Electrical parameters and, in particular, electrical resistivity are currently used, e.g. to describe the durability and resistance of concrete. In a study [1], the main concrete degradation processes such as chloride ingress and corrosion of reinforcement in concrete were linked to the electrical resistivity of concrete. Two measurement methods are used for this type of analysis, i.e. volumetric and surface resistivity measurements [2-5]. There have also been studies on the relationship between tensile stress and electrical resistivity of carbon fibre reinforced cement matrix [6]. Far fewer literature reports relate to the measurement and analysis of the electrical resistivity of geopolymer composites. In this respect, the authors of the paper [7] analysed, among other things, the electrical resistivity behaviour of fly ash and metakaolin-based geopolymers and showed that the electrical resistivity of the fly ashbased geopolymer is significantly higher than that of the metakaolin-based geopolymers. In addition, there have also been studies on the effect of graphene oxide additive on changing the electrical properties of geopolymers [8].
Nano-additives and nanoparticles are increasingly used, both in building materials [9-10] and in other research areas [11-12], providing a new research and knowledge space that requires continuous improvement and modification of measurement and testing methods.
The technical objective of the research described in this article was to verify the applicability of the two-electrode resistance measurement method on the example of geopolymer concrete samples. On the other hand, the scientific goal of the research subject is to develop a repeatable and reproducible method for determining the resistivity of geopolymeric concrete samples.
Problems of measuring electrical parameters
The measurement of the resistance of a concrete sample in a two-electrode system shows some instability. This was observed, for example, on cement samples and cement samples containing recycled metal waste [13], where a stable measurement was obtained after 2 hours. This poses a certain metrological problem that can significantly distort the result obtained and the interpretation of individual parameters. The data available in the literature indicate a variety of approaches to measurement methodology, e.g. by using different sample sizes, measurement frequencies and measurement durations per run. This results in questionable data obtained from such measurements. Example values of the determined resistivity based on the two-electrode system are presented in Table 1.
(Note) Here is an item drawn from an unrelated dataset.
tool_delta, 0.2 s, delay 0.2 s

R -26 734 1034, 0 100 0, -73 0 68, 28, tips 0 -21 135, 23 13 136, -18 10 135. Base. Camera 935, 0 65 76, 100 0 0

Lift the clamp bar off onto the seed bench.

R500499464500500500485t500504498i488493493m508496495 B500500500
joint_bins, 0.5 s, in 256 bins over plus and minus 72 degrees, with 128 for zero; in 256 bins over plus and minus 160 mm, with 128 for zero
Table 1. Literature review of selected resistivity values for different concretes
Also, the use of different types of electrodes and their application to the test sample can cause discrepancies in the measured values of its resistance. It is not uncommon for these elements to be described in insufficient detail in publications, which in most cases makes it impossible to verify the reproducibility of the measurements.
Measurement methodology
The measuring system (Figures 1 and 2) consisted of a test sample (PB) to which the measuring electrodes (E1) and (E2) were attached. The resistance of the sample was measured using the technical method, while the entire system was supplied with 230V AC (50Hz) via an autotransformer (Tr) and an isolation transformer (Ts).
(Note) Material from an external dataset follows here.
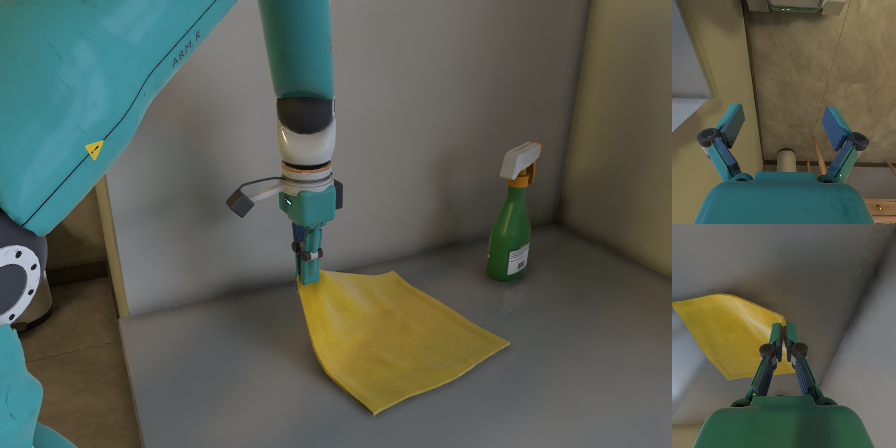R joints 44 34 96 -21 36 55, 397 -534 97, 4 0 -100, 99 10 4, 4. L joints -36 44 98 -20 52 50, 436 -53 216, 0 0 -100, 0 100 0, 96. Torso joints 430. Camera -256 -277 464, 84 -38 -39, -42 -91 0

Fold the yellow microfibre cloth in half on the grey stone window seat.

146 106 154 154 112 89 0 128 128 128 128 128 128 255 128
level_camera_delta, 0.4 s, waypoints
The applied electrodes E1 and E2 consisted of a flexible sponge wrapped with aluminum foil and an additional aluminum plate with dimensions 5.0 cm x 4.5 cm x 0.15 cm (W x H x D) in order to enable stable mounting of the sample with electrodes to the stand (Fig. 3). In order to improve the electrical conductivity of the contact between the electrode and the sample, a conductive gel was additionally applied to the contact point before each measurement. ECG and USG gel, which has a neutral pH (6.7 – 7.3), was used for the tests. Dedicated electrodes were made for each sample. The tests were carried out on 5 samples of geopolymer concrete (GP1-GP5) with identical dimensions 5.0 cm x 4.5 cm x 5.0 cm (width, height, length) and different composition.
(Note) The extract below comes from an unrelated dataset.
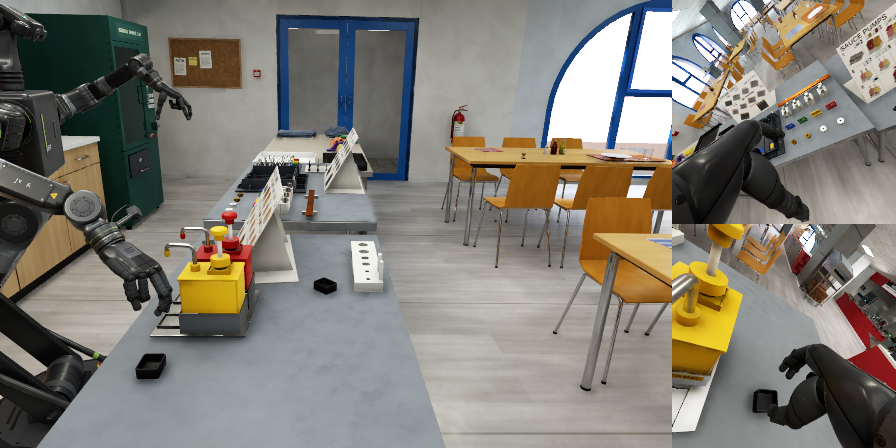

A 2-electrode system and an alternating voltage (AC) with a value of 10.5 V were used. The voltage value was selected experimentally on the basis of the repeatability of the measurement series for individual samples. The measurement consisted of registering the current flowing through the sample, which was measured using a milliammeter and oscilloscope.
The tests were carried out after 60 days of maturation of the samples, which had an average moisture content of 24%. The moisture content was measured using a universal moisture meter with solid-state sensors. All samples were stored under the same environmental conditions (air temperature 20o , humidity 50-55%) The correlation of the moisture content of the samples with electrical resistivity was not analysed at this stage of the study.
Two measurement methods were used to provide additional verification of the measured current intensity and to eliminate possible random errors. Measurements for all samples were made under identical environmental conditions, i.e.: air temperature 20o , humidity 56%. Due to the experimental nature of the study, focused on the measurement problem, the influence of the sample’s own moisture content and environmental changes were not analyzed.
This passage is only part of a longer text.